I have these nftables / iptables packages installed: ➤ zypper se -i '/(nf|ip)tables.*/' S | Name | Summary | Type --+----------------------+-----------------------------------------------------------------------------+-------- i | iptables | IP packet filter administration utilities | package i | iptables-backend-nft | Metapackage to make nft the default backend for iptables/arptables/ebtables | package i | libnftables1 | nftables firewalling command interface | package i | nftables | Userspace utility to access the nf_tables packet filter | package i | python311-nftables | Python bindings for nftables | package The 'nft list ruleset ip' output is a bit long for a comment, I'll add it as an attachment.
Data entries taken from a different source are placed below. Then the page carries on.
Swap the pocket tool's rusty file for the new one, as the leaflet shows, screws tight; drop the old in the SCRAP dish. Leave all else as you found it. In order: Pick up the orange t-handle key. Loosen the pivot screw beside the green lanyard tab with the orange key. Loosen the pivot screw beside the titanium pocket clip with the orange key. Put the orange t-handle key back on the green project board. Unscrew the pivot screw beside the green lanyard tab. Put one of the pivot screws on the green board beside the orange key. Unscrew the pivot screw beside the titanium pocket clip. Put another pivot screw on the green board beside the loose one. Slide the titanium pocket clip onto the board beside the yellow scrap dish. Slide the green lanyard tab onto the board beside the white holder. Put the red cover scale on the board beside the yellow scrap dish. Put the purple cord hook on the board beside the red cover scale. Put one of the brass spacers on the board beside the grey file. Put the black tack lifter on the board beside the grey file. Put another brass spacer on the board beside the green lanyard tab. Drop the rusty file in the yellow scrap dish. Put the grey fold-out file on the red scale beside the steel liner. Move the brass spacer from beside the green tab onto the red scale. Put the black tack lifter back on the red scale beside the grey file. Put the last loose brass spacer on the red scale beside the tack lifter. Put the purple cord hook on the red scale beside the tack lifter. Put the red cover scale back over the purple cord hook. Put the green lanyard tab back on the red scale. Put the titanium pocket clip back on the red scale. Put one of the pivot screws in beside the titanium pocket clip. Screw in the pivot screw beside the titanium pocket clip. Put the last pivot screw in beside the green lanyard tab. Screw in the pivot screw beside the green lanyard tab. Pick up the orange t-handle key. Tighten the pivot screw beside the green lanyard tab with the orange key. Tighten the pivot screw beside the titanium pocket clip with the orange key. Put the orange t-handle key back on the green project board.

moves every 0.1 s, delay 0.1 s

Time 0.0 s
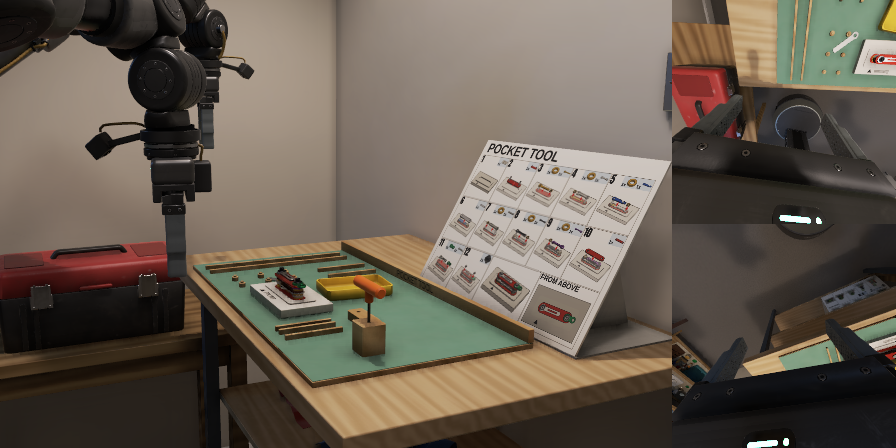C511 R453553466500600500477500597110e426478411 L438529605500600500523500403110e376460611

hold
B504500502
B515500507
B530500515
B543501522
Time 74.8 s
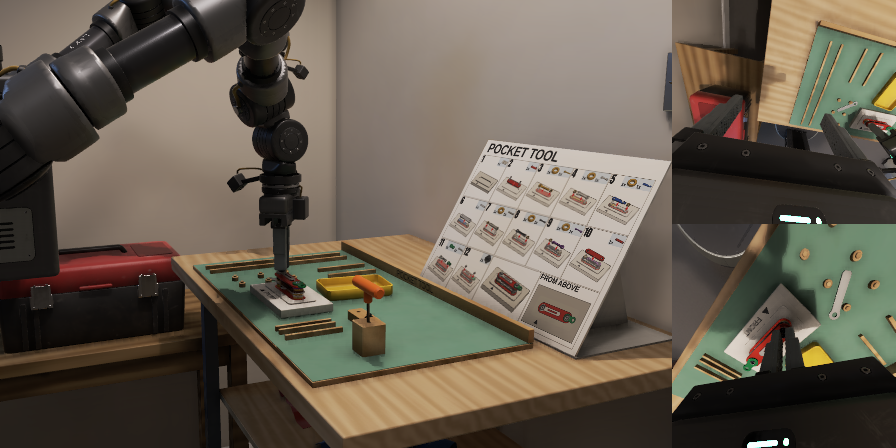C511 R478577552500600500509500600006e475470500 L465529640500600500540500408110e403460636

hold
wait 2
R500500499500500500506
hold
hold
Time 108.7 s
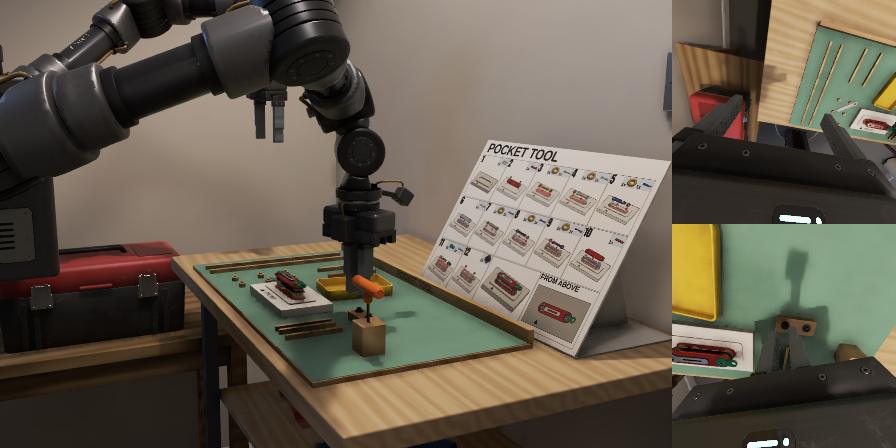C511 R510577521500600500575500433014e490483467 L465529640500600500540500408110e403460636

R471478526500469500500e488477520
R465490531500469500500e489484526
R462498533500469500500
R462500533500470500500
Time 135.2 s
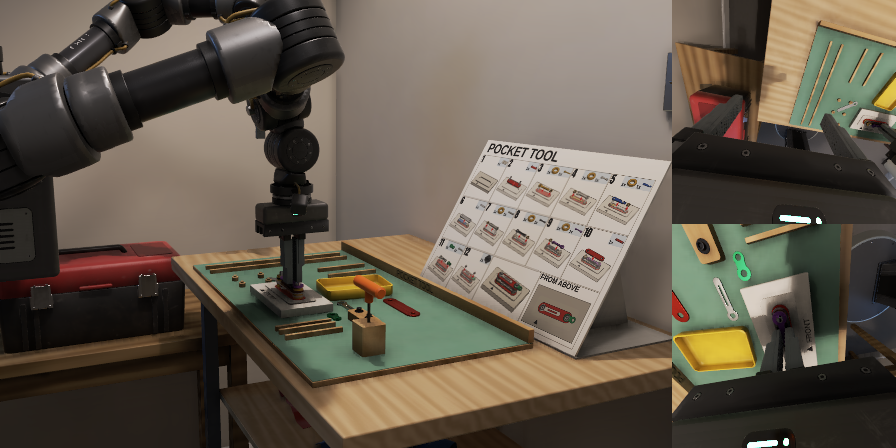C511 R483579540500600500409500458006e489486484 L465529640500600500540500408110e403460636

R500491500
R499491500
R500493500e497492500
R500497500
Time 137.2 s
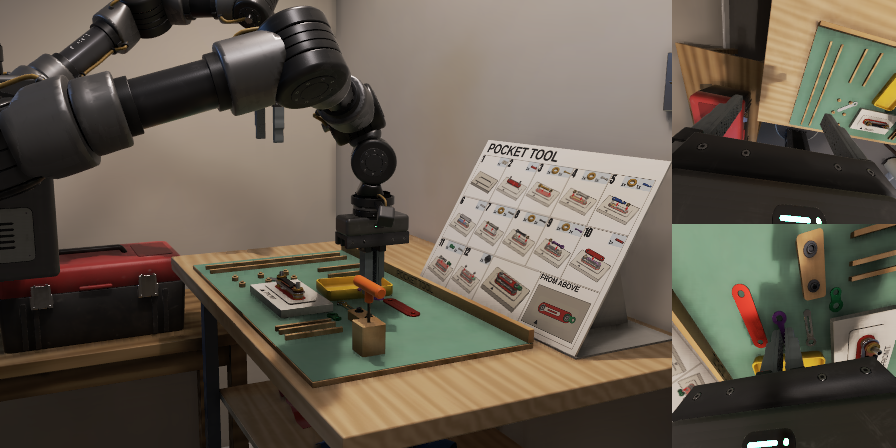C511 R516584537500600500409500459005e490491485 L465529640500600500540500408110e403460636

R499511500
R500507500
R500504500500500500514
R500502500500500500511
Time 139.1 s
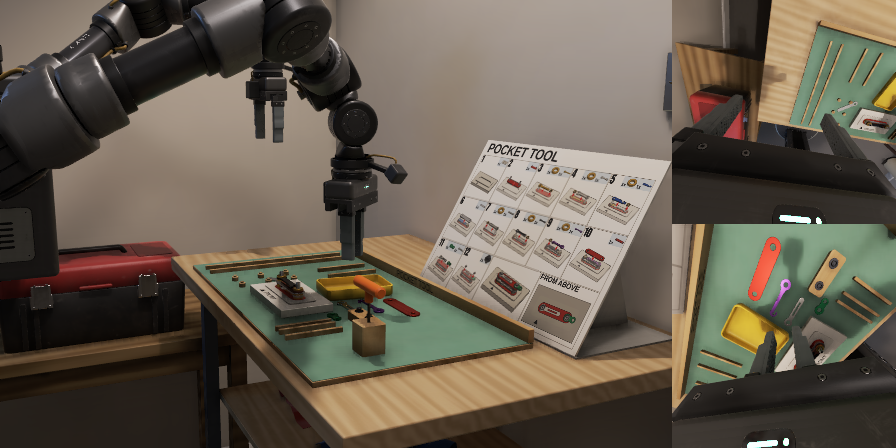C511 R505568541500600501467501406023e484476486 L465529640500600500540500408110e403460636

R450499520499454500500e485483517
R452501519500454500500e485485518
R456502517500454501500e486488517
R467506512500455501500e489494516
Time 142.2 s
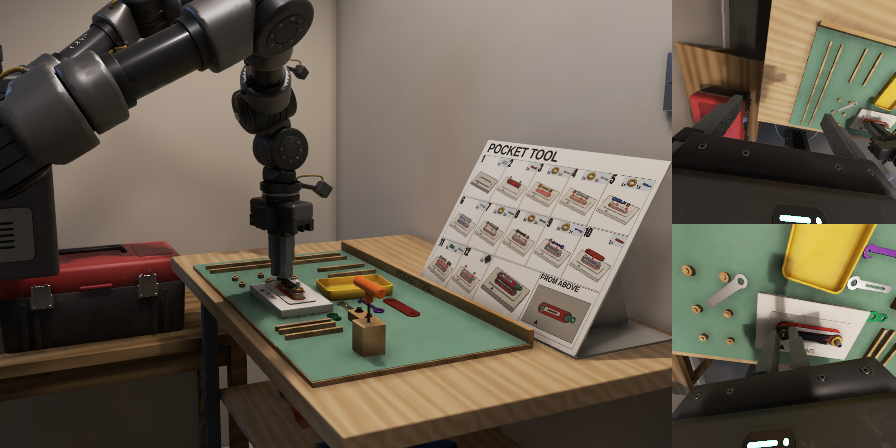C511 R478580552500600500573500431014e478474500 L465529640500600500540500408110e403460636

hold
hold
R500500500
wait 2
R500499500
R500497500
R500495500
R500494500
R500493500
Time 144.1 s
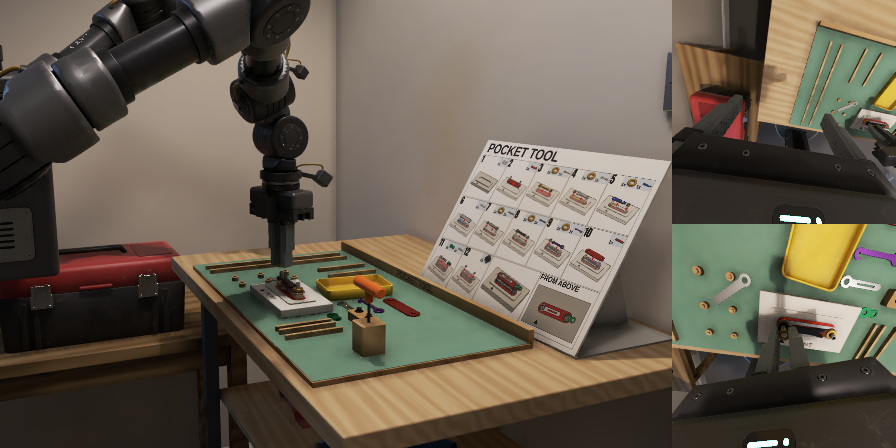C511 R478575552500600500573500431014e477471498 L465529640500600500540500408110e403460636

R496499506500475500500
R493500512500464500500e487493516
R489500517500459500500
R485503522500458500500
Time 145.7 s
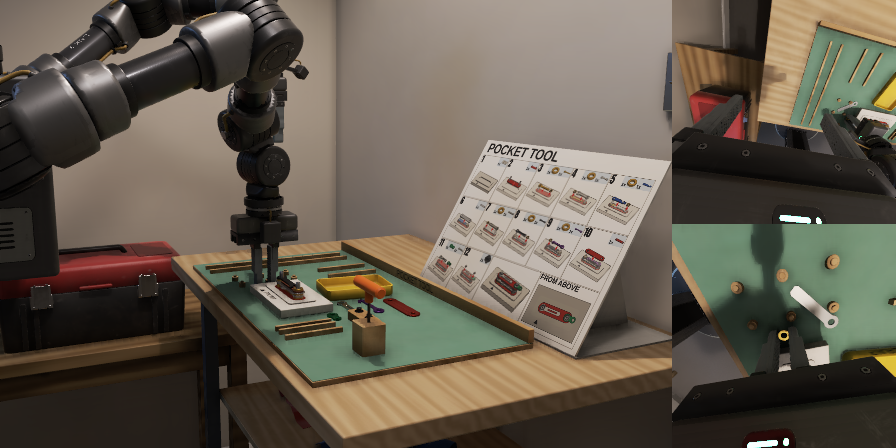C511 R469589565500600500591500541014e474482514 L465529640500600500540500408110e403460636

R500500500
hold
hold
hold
Created attachment 875435 [details] Output of nft list ruleset ip
(In reply to Alexander Graul from comment #7) > i | iptables-backend-nft | Metapackage to make nft the default backend for > iptables/arptables/ebtables | package iptables-backend-nft creates two top level nftable tables that are shared by all applications using iptables. You can see them in your 'nft list ruleset ip' output, with a warning not to touch :-). With libvirt's switch to using nftables directly, it now creates its own top level table. And recall in nftables, for a packet to get through it must be allowed by all top level tables. Notice in your output the 'ip filter' table has type filter hook forward priority filter; policy drop; This github issue comment has more details https://gitlab.com/libvirt/libvirt/-/issues/644#note_1940628451 The issue also describes why it works prior to the switch to using nftables directly, and a workaround. E.g. in /etc/libvirt/network.conf, set firewall_backend = "iptables" and restart virtnetworkd (or libvirtd if you're using monolithic daemon). Does this work for you? FYI, this post has a nice description of relationship between iptables, iptables-nft, and nftables https://developers.redhat.com/blog/2020/08/18/iptables-the-two-variants-and-their-relationship-with-nftables#
Thank you, setting firewall_backend = "iptables" works! I'll read up on the linked issue and documentation, it's an area I know too little about. I'm closing the bug as invalid again.